Спустя всего несколько дней после первого визита Матисса в Бато-Лавуар художник выставил в Салоне независимых свою последнюю картину «Радость жизни» (Le Bonheur de Vivre). Увидев ее, Лео чуть не лишился дара речи. Новое полотно Матисса представляло собой лучезарное видение некой счастливой Аркадии: томные девы, слившаяся в объятии пара, юноша, играющий на двойной античной флейте-авлосе, танцующий хоровод… Все безмятежно резвятся на природе в обрамлении извилистых деревьев, образующих разноцветный полог над головой. Райская картина, вот только все в ней до невозможности странно. Фигуры выполнены с откровенным пренебрежением к масштабу и сами лишены разумных пропорций. Некоторые к тому же обведены толстым цветным контуром. Непонятно, как они связаны друг с другом, да и связаны ли? Цвет ослепительно, запредельно яркий. Впрочем, образ в любом случае не имел отношения к реальности или к какому-либо ее подобию. Как некий опыт передачи сочного, пронзительного цвета картина стояла особняком, сопоставить ее было не с чем. Большинство зрителей она повергла в ступор.
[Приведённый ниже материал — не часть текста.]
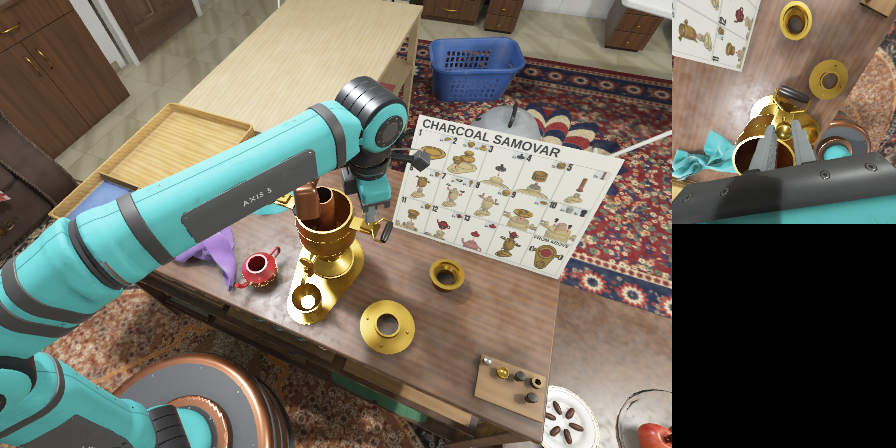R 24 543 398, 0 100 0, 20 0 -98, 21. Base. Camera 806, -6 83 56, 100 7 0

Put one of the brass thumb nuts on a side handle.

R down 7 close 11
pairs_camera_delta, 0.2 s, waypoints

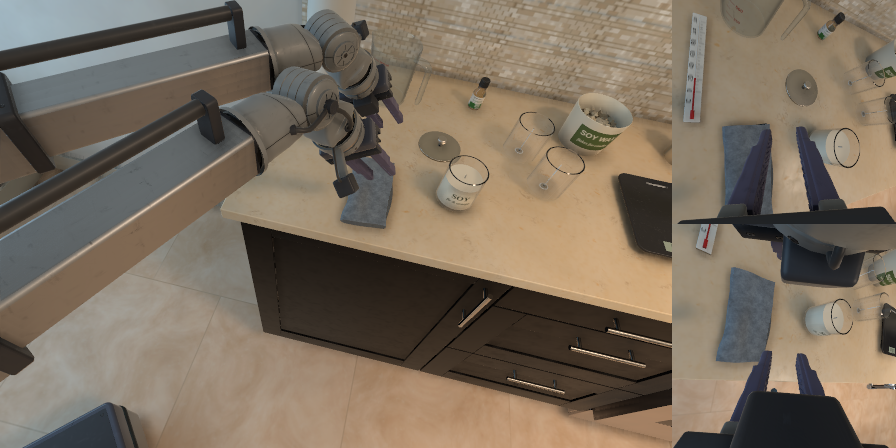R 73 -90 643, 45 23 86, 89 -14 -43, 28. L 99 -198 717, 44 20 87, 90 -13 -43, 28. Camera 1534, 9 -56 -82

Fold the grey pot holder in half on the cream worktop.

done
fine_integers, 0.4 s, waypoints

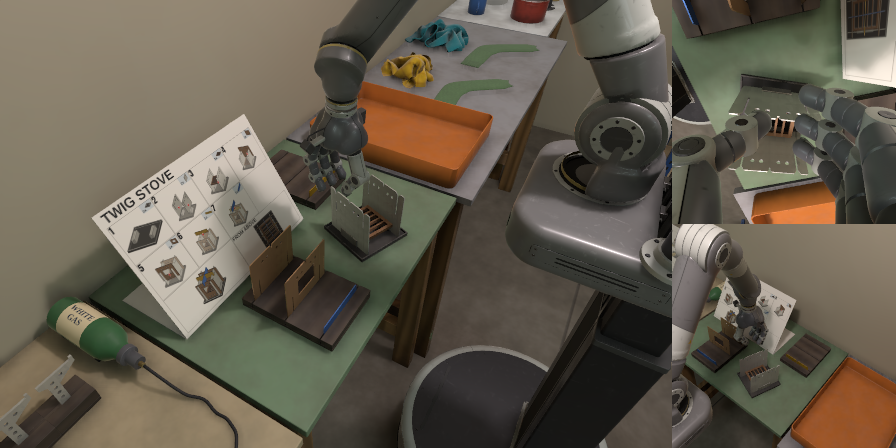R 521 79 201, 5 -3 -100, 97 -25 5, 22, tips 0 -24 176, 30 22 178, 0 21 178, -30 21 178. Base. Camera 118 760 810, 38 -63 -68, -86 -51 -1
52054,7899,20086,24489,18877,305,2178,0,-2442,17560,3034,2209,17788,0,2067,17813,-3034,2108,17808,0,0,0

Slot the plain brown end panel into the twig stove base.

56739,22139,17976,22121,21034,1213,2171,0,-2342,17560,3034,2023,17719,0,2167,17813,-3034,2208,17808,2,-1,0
Лео Стайн, как и в случае с «Женщиной в шляпе», быстро оправился от первого потрясения и вскоре уже провозгласил новую картину Матисса «самым выдающимся произведением нашего времени». Он купил ее и повесил у себя на улице Флёрюс, где она благодаря своей невероятной палитре приковывала всеобщее внимание; неудивительно, что «Радость жизни» стала самой обсуждаемой картиной в его коллекции.
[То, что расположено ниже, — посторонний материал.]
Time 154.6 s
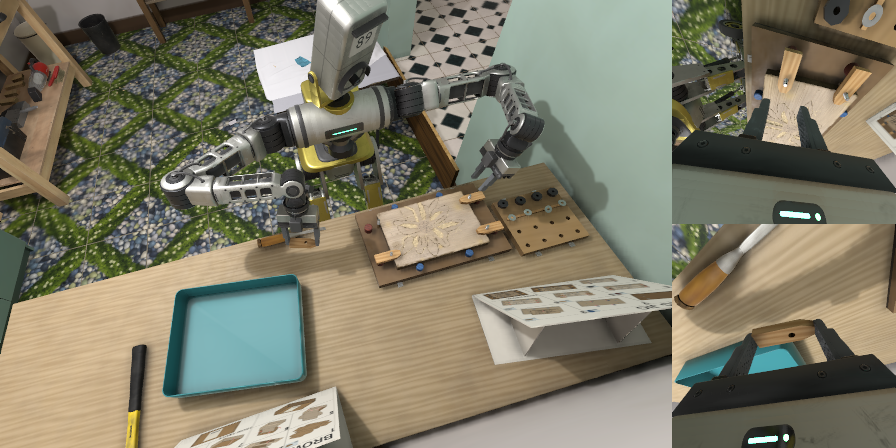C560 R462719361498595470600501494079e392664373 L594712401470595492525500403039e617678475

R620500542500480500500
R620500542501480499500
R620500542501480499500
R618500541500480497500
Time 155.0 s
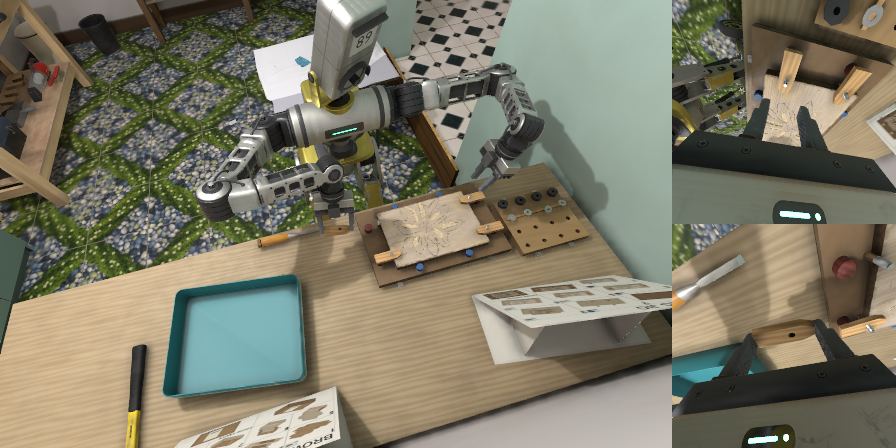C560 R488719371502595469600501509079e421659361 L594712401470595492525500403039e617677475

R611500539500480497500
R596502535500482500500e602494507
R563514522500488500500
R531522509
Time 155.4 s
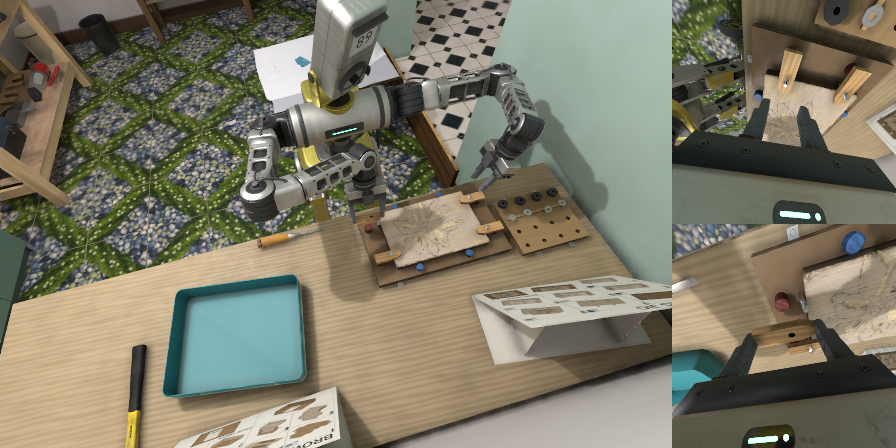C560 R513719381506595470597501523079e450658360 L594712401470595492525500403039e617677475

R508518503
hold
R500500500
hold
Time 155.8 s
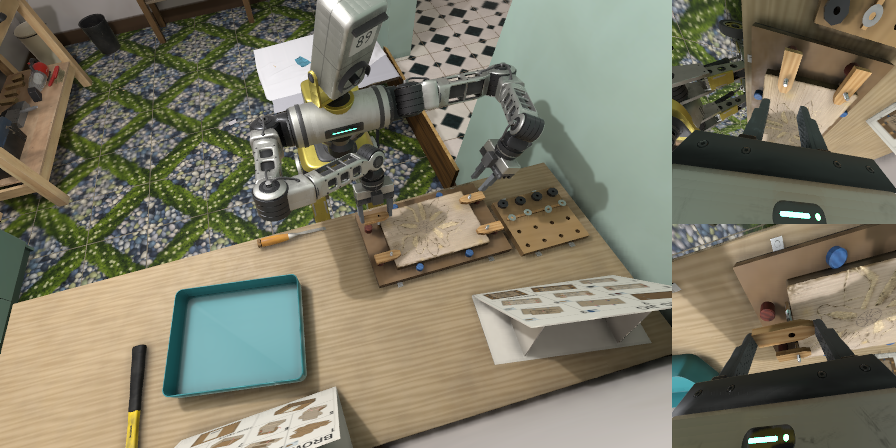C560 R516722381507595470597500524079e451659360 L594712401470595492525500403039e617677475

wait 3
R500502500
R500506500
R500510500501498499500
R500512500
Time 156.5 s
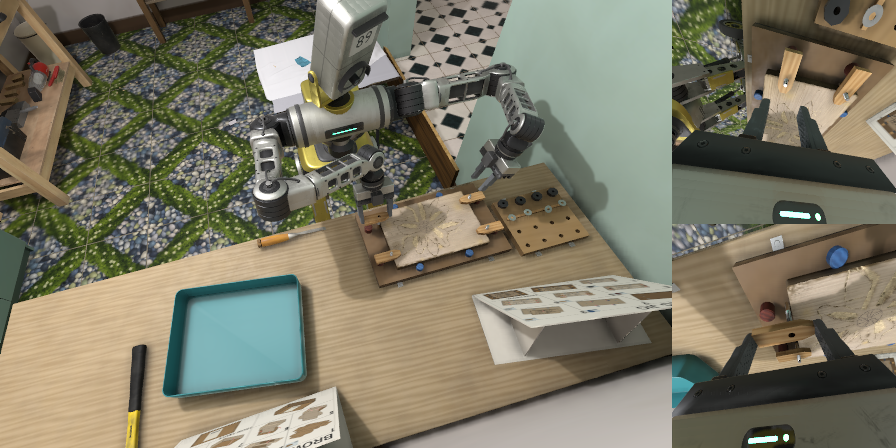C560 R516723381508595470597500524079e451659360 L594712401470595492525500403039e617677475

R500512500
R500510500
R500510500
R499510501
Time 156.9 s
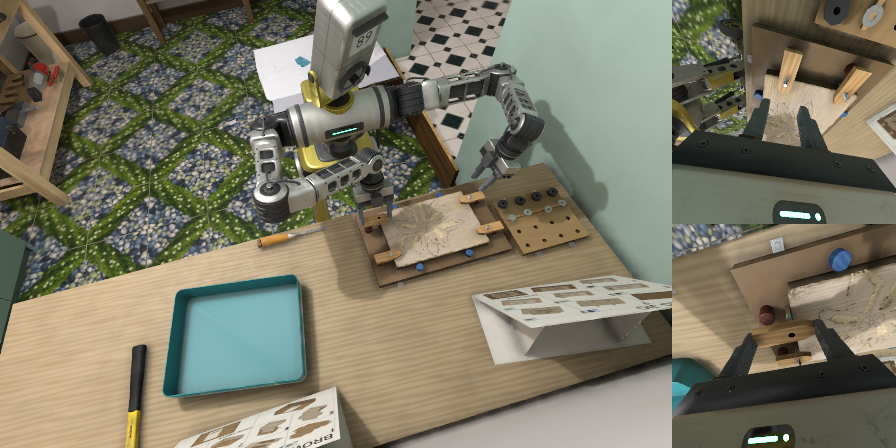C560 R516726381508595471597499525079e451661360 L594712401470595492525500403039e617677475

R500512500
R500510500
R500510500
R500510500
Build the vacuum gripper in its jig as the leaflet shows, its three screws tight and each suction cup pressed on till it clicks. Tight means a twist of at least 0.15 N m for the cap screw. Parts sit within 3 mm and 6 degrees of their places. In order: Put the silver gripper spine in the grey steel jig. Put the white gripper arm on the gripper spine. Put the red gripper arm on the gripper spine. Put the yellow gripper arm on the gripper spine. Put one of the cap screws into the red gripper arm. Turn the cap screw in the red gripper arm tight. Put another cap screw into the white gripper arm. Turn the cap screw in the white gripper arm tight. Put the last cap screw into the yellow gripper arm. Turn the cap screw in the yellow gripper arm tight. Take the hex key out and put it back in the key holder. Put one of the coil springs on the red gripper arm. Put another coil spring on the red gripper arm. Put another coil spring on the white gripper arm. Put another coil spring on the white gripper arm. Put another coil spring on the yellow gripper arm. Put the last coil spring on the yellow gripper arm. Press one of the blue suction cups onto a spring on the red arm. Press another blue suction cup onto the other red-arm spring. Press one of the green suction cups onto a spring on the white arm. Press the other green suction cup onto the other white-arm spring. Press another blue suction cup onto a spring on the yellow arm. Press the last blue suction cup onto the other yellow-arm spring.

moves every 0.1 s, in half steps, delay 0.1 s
Пикассо был ошеломлен. Ностальгия по Аркадии – идиллической обители невинной простоты и безоблачного счастья – была как нельзя более созвучна духу времени. За минувшие полвека во Франции появилось несколько новых переводов «Буколик» Вергилия (литературного источника Матиссовой живописной идиллии): в стране, уставшей от политических катаклизмов, волшебная греза пленяла воображение поэтов и художников и находила благодарный отклик у публики. Так, Пюви де Шаванн в своих монументальных циклах неоднократно обращался к этой теме, трактуя ее в духе неоклассической аллегории. Тогда как Поль Гоген воспринял призыв о бегстве в мир наивной гармонии – столь красноречиво прозвучавший в стихотворении Бодлера «Приглашение к путешествию» – вполне буквально, отправившись на поиски утраченного рая в Южные моря. Его собственный пасторальный шедевр «Откуда мы? Кто мы? Куда мы идем?» был отправлен в Париж с острова Таити и в 1898 году выставлялся в галерее Воллара, где его, вероятно, и видел Матисс.
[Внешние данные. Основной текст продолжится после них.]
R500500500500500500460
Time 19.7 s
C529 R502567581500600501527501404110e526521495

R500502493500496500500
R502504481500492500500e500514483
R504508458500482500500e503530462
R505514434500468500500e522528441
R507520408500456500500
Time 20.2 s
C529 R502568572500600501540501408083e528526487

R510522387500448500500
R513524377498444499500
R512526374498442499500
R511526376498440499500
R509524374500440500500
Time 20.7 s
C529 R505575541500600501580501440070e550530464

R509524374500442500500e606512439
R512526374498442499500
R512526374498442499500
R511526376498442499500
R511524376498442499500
Заразившись общим поветрием, Пикассо не один месяц вынашивал замысел картины «Водопой» на подобный буколический сюжет: большое полотно должно было изображать обнаженных юношей и лошадей у водопоя. Задумывалось оно как символическое возвращение к истокам, архаической простоте, исполненной безыскусности и покоя, в противоположность сумбуру и грохоту современной метрополии. Этой картиной Пикассо рассчитывал заявить о своих новых творческих притязаниях.

Одного взгляда на картину Матисса ему было достаточно, чтобы понять: его опередили. Он тут же забросил «Водопой». Какой смысл показывать работу, заведомо уступающую «Радости жизни»? Матисс не пошел по пути бледных, худосочных подражаний древним грекам, или Гогену, или Пюви де Шаванну. Что бы кто бы ни думал о его полотнах, им нельзя было отказать в новизне, в бесспорной оригинальности.